Emergency Essence is the other remedy, along with the Solaris Combination drops that we’ve been donating for people and animals traumatised by the bush fires. Emergency Essence is excellent for any emotional upset and has a very calming effect during a crisis, helping to ease panic, distress and fear. You can administer the Emergency Essence drops, cream or space mist every hour, or more frequently - even every 15 minutes if necessary, until the person starts to feel better. This Essence is wonderful for enhancing one’s ability to cope, bringing comfort, reassurance and courage. Waratah is one of the key remedies in this Combination. It was the only flower the Aborigines gave to the white settlers, as it was their most esteemed and highest flower. All the Aboriginal waratah legends relate to courage and strength and in colour and size it resembles the human heart - it literally gives one heart.

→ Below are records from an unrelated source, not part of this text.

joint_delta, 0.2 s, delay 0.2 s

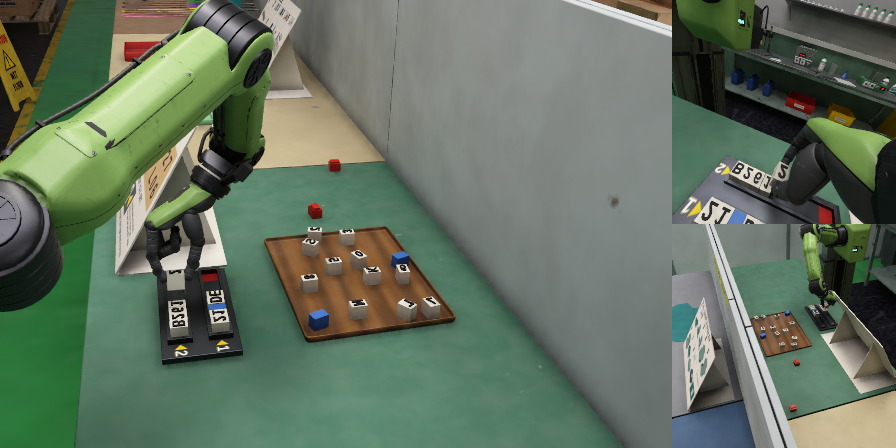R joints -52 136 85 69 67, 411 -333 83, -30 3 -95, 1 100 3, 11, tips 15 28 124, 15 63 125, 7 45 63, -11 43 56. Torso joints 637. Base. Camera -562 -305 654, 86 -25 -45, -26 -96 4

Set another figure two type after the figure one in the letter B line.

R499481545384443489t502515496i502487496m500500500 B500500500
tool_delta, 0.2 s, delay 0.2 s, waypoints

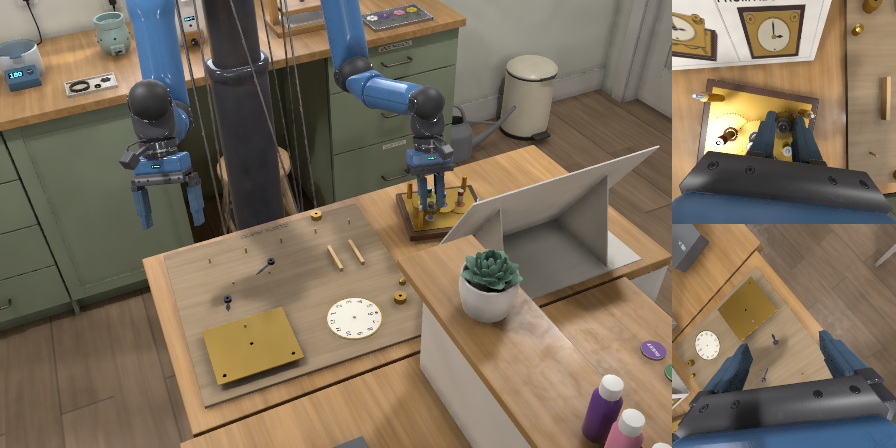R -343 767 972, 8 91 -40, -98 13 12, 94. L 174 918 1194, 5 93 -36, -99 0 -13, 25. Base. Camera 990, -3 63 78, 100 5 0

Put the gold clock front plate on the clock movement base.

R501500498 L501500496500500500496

Grey Spider Flower is another flower found in the Emergency Essence range. When you look at the flower, you can see a face with a nose, eyes and a wide open mouth, which always suggests to me a person screaming in terror, an image closely resembling Edvard Munch’s painting “The Scream”. Grey Spider Flower is included in the Emergency Essence as it deals with extreme terror, especially terror experienced in life threatening situations - such as the cataclysmic bush fires currently ravaging Australia. The flames of these fires have been up to 35 metres high and travelling at up to 100 km an hour! The noise has been described as horrifying, especially when experienced in the dark of night. No wonder there have been so many terrified, traumatised animals and people caught up in these fires.

Fire Essence, one of seven remedies comprising the White Light Essences range can also be indicated for many people at this time. This Essence helps to clear very old trauma that people have carried with them in relation to the element of fire. Many have died as a result of too much heat, such as in fires but also from a lack of this element, such as in freezing to death. The current fires have been triggering these old unreleased sub-conscious memories and creating very intense feelings of fear, sadness and upset. The Fire Essence will help address these emotions whether they stem from way in the past or are purely a direct result of what is happening with the current bushfires.

Another remedy to consider is the Mt Pinatubo Essence from the Light Frequency Essence range, as it can direct you to be in the right place at the right time. It can help keep you out of harm’s way in terms of natural disasters – earthquakes, fires, floods etc.

As I mentioned, one of the worst downsides to these fires is that we’ve lost billions of animals – which is just mind-boggling to comprehend. The koalas have certainly been badly affected and it looks like they may go on the endangered lists as many healthy colonies were totally wiped out. It looks like there’s going to have to be repopulating of many of the flora and fauna species. We won’t know the full extent of the damage to communities, businesses, people, environments and animals until all the fires have stopped, which hopefully will be soon. I put up an image of a burnt koala being given water, on our Instagram account and we have had over 30,000 likes - normally we would get 300 likes for a post! The majority of likes have come from overseas. I was very touched by an Instagram message from an Iranian man just wishing to send lots of love and support to Australia and Australians. This of course coming at a time when the American and Iranian governments were on a narrow knife-edge of hostility and potential war. It makes me very glad to know that we are not our government and that we all have a basic human desire for love and peace.